Sinjai Bertaruh Strategi dan Gengsi di Turnamen Domino Wajo

SINJAI, kosongsatunews.com — Pagi masih muda ketika rombongan atlet domino Kabupaten Sinjai bergerak meninggalkan ibu kota kabupaten, Sabtu, 9 Mei 2026. Tidak ada seremoni besar. Tak pula iring-iringan meriah. Hanya deretan kendaraan yang membawa 42 pasang atlet menuju Kabupaten Wajo untuk mengikuti Turnamen Domino SMS Cup 1. Namun dari perjalanan itu, tersimpan satu hal yang lebih besar dari sekadar permainan kartu: gengsi daerah dan semangat solidaritas komunitas domino Sinjai.

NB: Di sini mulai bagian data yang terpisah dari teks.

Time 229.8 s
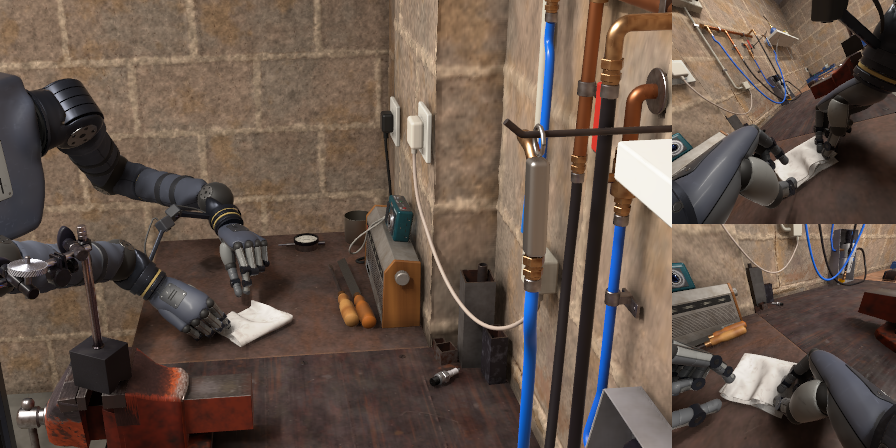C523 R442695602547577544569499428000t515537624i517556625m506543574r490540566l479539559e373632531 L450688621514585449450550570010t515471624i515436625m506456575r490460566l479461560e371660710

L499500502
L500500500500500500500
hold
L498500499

Rombongan dipimpin langsung Ketua Perkumpulan Olahraga Domino Indonesia Kabupaten Sinjai, A. Ikramullah. Kehadirannya menandai keseriusan organisasi itu dalam membangun olahraga domino sebagai arena kompetisi yang semakin terstruktur. Di tengah berkembangnya komunitas domino di Sulawesi Selatan, turnamen-turnamen seperti ini perlahan menjelma ruang adu strategi sekaligus ajang pembuktian kemampuan daerah.

Turut dalam rombongan, Arman, Ketua Gardu Lajange Sinjai Selatan, bersama sejumlah pasangan pemain dari gardunya. Kehadiran komunitas seperti Gardu Lajange menunjukkan bahwa kekuatan domino Sinjai tidak hanya bertumpu pada nama besar organisasi, tetapi juga lahir dari warung kopi hingga komunitas-komunitas kecil yang selama ini menjaga tradisi permainan domino tetap hidup di tengah masyarakat.

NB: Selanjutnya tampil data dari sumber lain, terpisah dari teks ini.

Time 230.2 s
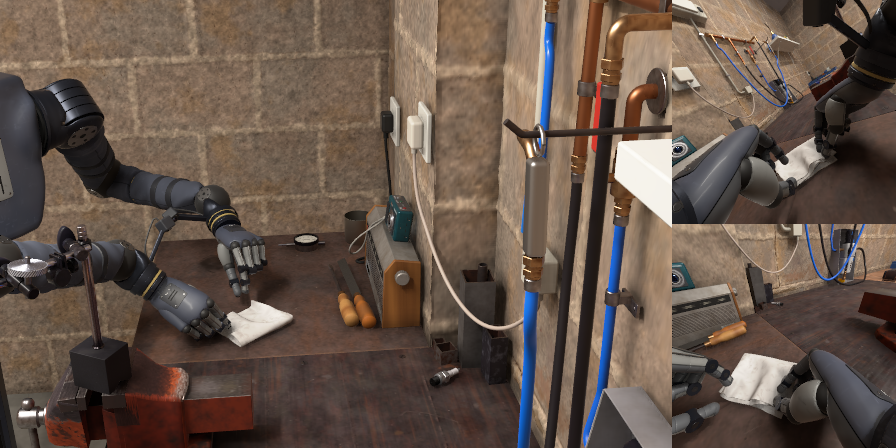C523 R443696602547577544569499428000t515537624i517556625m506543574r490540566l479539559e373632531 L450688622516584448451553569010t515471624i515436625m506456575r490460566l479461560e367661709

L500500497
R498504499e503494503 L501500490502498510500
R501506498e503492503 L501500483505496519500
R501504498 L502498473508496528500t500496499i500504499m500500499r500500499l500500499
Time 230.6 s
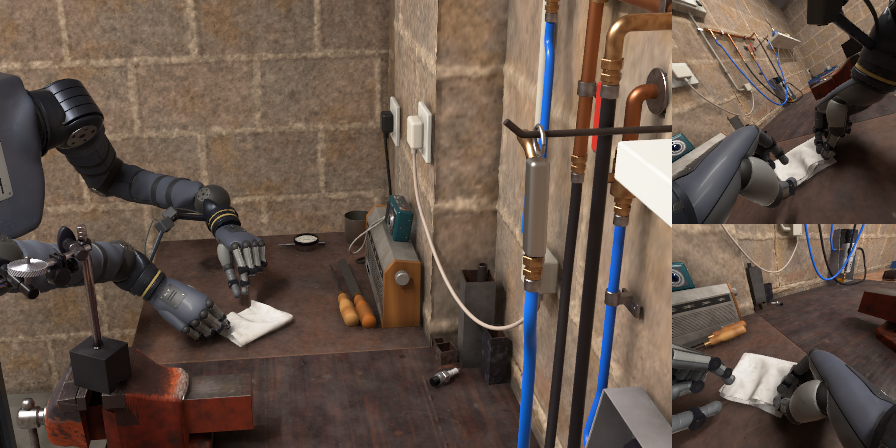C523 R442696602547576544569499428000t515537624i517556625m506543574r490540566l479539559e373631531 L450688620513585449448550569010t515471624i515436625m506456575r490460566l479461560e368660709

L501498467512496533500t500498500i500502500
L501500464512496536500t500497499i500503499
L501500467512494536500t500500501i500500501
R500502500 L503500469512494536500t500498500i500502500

Bagi sebagian orang, domino mungkin sekadar hiburan pengisi waktu. Tetapi di Sulawesi Selatan, permainan ini memiliki ruang sosial yang jauh lebih dalam. Ia menjadi medium pergaulan, adu kecermatan membaca lawan, hingga arena membangun solidaritas antarkomunitas. Tidak mengherankan jika turnamen domino kini mulai dikemas lebih profesional dan mampu menarik peserta lintas daerah.

Rombongan Sinjai dijadwalkan tampil pada sesi kedua di hari yang sama. Di atas meja pertandingan nanti, yang dipertaruhkan bukan hanya kemenangan pasangan pemain. Ada nama daerah yang ikut dibawa. Ada semangat kebersamaan yang hendak dijaga. Dan seperti lazimnya permainan domino, kemenangan sering kali bukan hanya soal kartu yang bagus, melainkan ketenangan membaca situasi dan kecermatan mengambil langkah.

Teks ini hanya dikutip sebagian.